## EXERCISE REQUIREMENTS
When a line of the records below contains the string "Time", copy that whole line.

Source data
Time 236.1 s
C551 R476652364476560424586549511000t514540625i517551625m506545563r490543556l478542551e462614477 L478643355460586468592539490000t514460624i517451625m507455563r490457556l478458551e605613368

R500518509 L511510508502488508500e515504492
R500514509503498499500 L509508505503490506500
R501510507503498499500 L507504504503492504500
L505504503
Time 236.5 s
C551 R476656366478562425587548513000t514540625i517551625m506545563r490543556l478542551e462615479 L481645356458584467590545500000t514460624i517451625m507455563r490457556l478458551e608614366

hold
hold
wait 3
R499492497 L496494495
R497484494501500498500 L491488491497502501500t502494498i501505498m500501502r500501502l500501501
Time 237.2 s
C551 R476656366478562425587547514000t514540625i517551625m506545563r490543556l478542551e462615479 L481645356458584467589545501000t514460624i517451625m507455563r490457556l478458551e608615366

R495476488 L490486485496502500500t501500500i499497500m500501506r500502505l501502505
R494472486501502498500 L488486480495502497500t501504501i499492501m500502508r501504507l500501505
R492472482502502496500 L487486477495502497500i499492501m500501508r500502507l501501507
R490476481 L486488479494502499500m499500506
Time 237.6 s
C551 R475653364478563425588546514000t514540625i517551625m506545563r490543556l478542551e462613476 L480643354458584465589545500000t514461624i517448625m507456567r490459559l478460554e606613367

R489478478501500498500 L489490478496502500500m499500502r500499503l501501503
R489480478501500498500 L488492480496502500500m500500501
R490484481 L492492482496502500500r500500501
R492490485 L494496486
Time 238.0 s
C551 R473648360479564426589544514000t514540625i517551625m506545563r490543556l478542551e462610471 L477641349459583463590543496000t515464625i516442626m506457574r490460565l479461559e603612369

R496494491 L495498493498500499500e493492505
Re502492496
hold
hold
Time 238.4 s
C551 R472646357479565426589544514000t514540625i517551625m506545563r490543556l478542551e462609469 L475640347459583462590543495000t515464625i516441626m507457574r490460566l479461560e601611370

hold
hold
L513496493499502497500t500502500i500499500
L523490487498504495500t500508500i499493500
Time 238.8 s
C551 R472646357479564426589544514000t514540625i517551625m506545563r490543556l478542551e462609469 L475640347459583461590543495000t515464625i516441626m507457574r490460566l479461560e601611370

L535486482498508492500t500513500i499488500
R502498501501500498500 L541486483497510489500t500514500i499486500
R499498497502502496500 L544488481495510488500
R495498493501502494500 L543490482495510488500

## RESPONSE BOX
Time 236.1 s
Time 236.5 s
Time 237.2 s
Time 237.6 s
Time 238.0 s
Time 238.4 s
Time 238.8 s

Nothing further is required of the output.